Clarke, Mark
Dec 8, 2020
MARK CLARKE, PHD
School of Education and Human Development
Fulbright Scholar
Barcelona, Spain 2009-2010
GLOBALIZATION AND LOCAL IMPLEMENTATION OF EDUCATIONAL REFORM: THE PROBLEM OF COHERENCE IN POLICY, PROGRAM, AND PRACTICE
Do Denver and Spain share similar systematic constraints on educational reform? And, if so, what can be learned to improve reform in both countries? During 2009-10, Mark Clarke, professor of language, literature and culture traveled to the Autonomous University of Barcelona with members of the DEHISI research team (Grupo de Investigacion en Desarollo Humano, Intervencion Social, e Interculturalidad) to collaborate with his Spanish colleagues in developing research. Like Denver, Barcelona struggles to provide quality education for immigrant, low-income, minority youth and, as in many efforts at educational reform, positive results can be frustratingly slow to emerge. DEHISI recognizes that all participants are well-intentioned and working hard, but they also believe that reformers contribute significantly to the problems they are committed to solving. The group collaborated on a multi-level action research project to investigate the assumptions and daily practices of key individuals whose roles and responsibilities involve different levels of organizational scale. This comparative study of ongoing innovations benefited both projects and contributed insights into the daunting challenges posed by educational innovation in a global context.

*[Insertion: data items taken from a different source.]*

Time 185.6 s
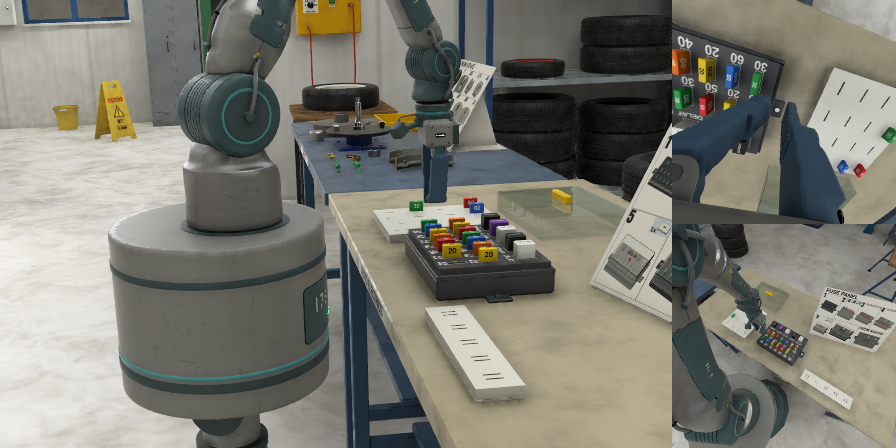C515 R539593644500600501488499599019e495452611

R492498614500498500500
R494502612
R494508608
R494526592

Research teams in Denver and Barcelona have collaborated over the past nine years to address this problem. The Denver and Barcelona team have approached the work with common goals but from different directions, each with some success. In Denver, the team created school-university partnerships to promote inter-institutional collaboration around teacher preparation. Barcelona researchers have worked with teachers in their classrooms to develop activities that nurture technological skills and academic prowess among low-income minority and immigrant students. The former is a large-scale action research effort in which institutional structures and processes of the school districts and the university have been adjusted to provide professional development activities for teachers; the latter is a micro-ethnographic endeavor which focuses on the more nuanced interactions between teachers and students.
The familiar adage of “Think globally, act locally” continues to ring true, but it proves to be far easier said than done. Although broad policy is important and effective programs are essential, Clarke thinks that we cannot escape the fact that the success of educational reform ultimately comes down to individuals – people must change the way they go about their daily work if there are going to be changes in outcomes. Everyone with significant roles in education – policy makers, administrators, teacher educators in addition to teachers – must adjust comfortable rhythms and routines, overcome anxieties about role changes, and learn to see beyond familiar cultural assumptions if enduring reforms are to be achieved. Regardless of the wisdom of policy or the soundness of programs, if individuals at different levels of the educational hierarchy are not “in synch,” reforms will not have the desired impact on student learning. Through the efforts of Clarke and his colleagues, a greater understanding about effecting policy reform is possible.